- Born: 14 February 1962 Johannesburg, South Africa
- Died: 18 April 1994 (aged 32) Thokoza, South Africa
- Occupation: Photo editor of The Star
- Known for: Photography
- Spouse: Monica Oosterbroek
- Children: 1

= Ken Oosterbroek =

South African photographer

Ken Oosterbroek (14 February 1962 – 18 April 1994) was a South African photojournalist and member of the Bang-Bang Club. He worked for The Star in Johannesburg, which was South Africa's biggest daily broadsheet. He won numerous photography awards for his work.

== Biography ==
Oosterbroek initially struggled to get his start in photography, going from paper to paper trying to get a job based on photos he'd taken illegally during his military service in southern Angola. Years later, in 1989, he achieved his first success, winning the Ilford Award (South African Press Photographer of the Year). In reference to this, he wrote:And then in the morning this kind of emptiness or what-now feeling and it just wasn't so important anymore. I've got it, it's history, it's on record and now my head is free of a single-minded one-stop goal. Now I can really let it rip. Will somebody please give me a gap to let it rip? BUT, give me a break to shoot the real thing. Real, happening, life. Relevant work. Something to get the adrenaline up and the eyes peeled, the brain rolling over with possibilities and the potential for powerhouse pictures. I am a photographer. Set me free. He would be named South African Press Photographer of the Year again by 1991, and in August of that year he was chief photographer at The Star.

== Death ==
Oosterbroek was shot and killed by members of South Africa's National Peacekeeping Force (NPKF) in Thokoza Township, about 25 km east of Johannesburg, on 18 April, nine days before the 27 April 1994 elections in South Africa, the country's first all-race elections. He and other photographers were covering a clash between peacekeepers and the African National Congress when the peacekeepers opened fire and shot Oosterbroek and fellow Bang-Bang Club member Greg Marinovich.

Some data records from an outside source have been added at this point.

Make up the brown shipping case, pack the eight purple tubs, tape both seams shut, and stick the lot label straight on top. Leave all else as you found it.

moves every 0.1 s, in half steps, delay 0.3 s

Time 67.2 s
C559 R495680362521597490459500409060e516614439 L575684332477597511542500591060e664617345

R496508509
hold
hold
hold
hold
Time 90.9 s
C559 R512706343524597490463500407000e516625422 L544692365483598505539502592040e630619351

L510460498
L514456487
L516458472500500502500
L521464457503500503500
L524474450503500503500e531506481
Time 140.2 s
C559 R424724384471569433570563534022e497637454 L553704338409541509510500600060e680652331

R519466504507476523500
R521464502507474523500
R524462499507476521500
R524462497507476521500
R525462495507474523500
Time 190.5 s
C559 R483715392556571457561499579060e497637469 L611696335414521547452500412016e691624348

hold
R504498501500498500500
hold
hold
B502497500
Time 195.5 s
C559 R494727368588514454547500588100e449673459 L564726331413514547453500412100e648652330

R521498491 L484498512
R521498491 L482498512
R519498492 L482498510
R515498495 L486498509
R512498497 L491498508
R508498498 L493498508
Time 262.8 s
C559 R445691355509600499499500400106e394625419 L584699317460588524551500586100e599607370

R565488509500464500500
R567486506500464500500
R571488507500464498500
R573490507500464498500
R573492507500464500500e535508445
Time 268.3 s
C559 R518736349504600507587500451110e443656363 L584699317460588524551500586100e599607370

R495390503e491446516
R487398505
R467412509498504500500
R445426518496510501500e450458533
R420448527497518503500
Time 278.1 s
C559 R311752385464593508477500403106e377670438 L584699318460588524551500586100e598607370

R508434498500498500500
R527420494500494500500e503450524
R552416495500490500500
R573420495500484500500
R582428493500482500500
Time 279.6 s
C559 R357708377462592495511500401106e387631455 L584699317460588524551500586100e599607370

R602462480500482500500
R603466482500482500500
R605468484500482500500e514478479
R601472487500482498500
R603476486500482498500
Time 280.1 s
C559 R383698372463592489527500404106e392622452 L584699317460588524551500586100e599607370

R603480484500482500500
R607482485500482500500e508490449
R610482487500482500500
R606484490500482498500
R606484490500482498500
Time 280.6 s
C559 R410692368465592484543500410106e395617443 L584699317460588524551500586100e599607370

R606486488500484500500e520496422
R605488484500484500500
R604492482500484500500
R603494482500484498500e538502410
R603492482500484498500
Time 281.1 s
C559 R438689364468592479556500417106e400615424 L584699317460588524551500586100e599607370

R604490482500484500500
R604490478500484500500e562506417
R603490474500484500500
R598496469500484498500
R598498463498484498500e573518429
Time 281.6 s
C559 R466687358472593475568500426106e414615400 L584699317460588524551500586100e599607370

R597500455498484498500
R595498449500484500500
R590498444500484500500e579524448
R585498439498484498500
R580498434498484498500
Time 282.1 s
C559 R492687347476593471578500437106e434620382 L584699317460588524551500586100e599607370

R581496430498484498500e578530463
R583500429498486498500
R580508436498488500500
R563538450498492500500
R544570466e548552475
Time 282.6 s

In July 1995, South Africa began a fifteen-month inquest into Oosterbroek's death. Despite overwhelming evidence and ballistics proving that only the peacekeepers were close enough to have shot and killed him, the magistrate ruled that no one could be found responsible for Oosterbroek's death. However, in January 1999, photographer Greg Marinovich, a close friend of Oosterbroek's, had a chance meeting with one of the peacekeepers who had been fighting in Thokoza the day of Oosterbroek's death, Brian Mkhize. Although Mkhize initially claimed it must have been Inkatha supporters shooting from the hostel that were responsible, on 14 February 1999, he said that out of fear and panic, the peacekeepers had unthinkingly opened fire. He stated: "I think, somewhere, somehow ... I think somewhere, one of us, the bullet that killed your brother – it came from us."

Kevin Carter wrote about Oosterbroek in his suicide note, writing, "[...] I have gone to join Ken if I am that lucky."

Oosterbroek's life and photographs are recorded in The Invisible Line: The life and photography of Ken Oosterbroek by Mike Nicol (Kwela Books & Random House 1998).

== Awards ==
Oosterbroek was nominated for the South African Press Photographer of The Year three times and won a second prize in General News category of World Press Photo in 1992.

== Personal life ==
Oosterbroek was married to journalist Monica Oosterbroek (née Nicolson), from 1991 until his death. He had one daughter, named Tabitha (born 1989), from a previous relationship.